Adding nutrients like essential fatty acids and antioxidants to our diets can take us a long way toward recreating youthful, healthy skin.
Your choice of moisturizer can also have a huge impact on your skin quality. As the name implies, a moisturizer helps attract or trap water in the skin, and if you need to use a moisturizer, it’s best to use one already present in the skin.
Moisture Booster
Hyaluronic acid (HA) is a natural polysaccharide located in the connective tissue between collagen and elastin fibres and in the topmost skin cells. Part of the glycosaminoglycan family, HA helps hold cells together, providing structural support to the skin while retaining precious moisture. HA is a humectant, which means that it draws water into the skin from both the bloodstream and the environment. Often described as a “molecular sponge,” HA can hold up to 1,000 times its weight in water. It’s no wonder that skin starts to plump, fine lines flatten, and deeper wrinkles become less noticeable when you use HA.
Hyaluronic acid is a conditionally essential nutrient; our bodies produce plenty of it when we are young, but supply doesn’t keep up with demand as we age. You need only think of a baby’s soft, plump skin to see the benefits of having a plentiful supply. As we age, however, our ability to produce this compound weakens until, by the age of 50, we are producing less than half of the HA that we did in our diaper days. Decreasing HA leads to dehydration, loss of skin tone and elasticity, and wrinkles.
From the Outside In
Because there are no food sources proven to increase levels of HA in skin cells, you have to take a topical approach to enjoy its benefits. In cosmetics, hyaluronic acid and its sodium salt (called sodium hyaluronate) are used in moisturizing formulations. But like many nutrients we may try to get into our skin from the outside, in its original form HA is simply too large to be absorbed into the deeper layers of our epidermis.

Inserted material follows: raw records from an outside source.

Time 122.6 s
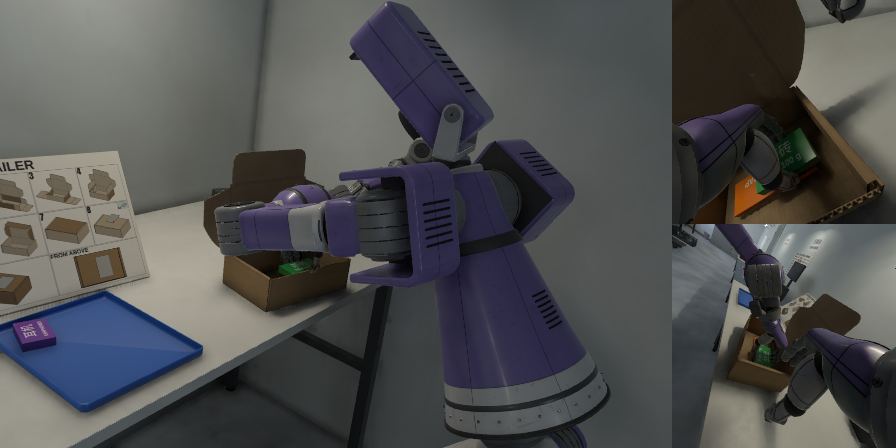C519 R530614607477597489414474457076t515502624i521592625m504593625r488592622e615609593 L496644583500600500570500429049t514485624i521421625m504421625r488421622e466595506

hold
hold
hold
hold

Instead, creme forms of HA remain on the surface of the skin to provide instant skin softening and smoothing while moisturizing and preventing water evaporation. The ability of HA to lock moisture into surface skin, in fact, makes it an important addition to sun protection cremes, day cremes, and makeup. Vanity aside, HA is also proven to aid in wound repair and has been used to heal surgical incisions, first – and second-degree burns, and various other skin lesions. Traditional animal sources of HA include coxcombs and cattle, but now many formulations are derived from a plant-based bacterial culture. Generally, HA is nonirritating and nonallergenic.
Remember that HA draws moisture into the skin–but it can’t walk to the cooler to get a refill. Be sure to drink eight to 10 glasses of pure filtered water every day to make the most of your HA.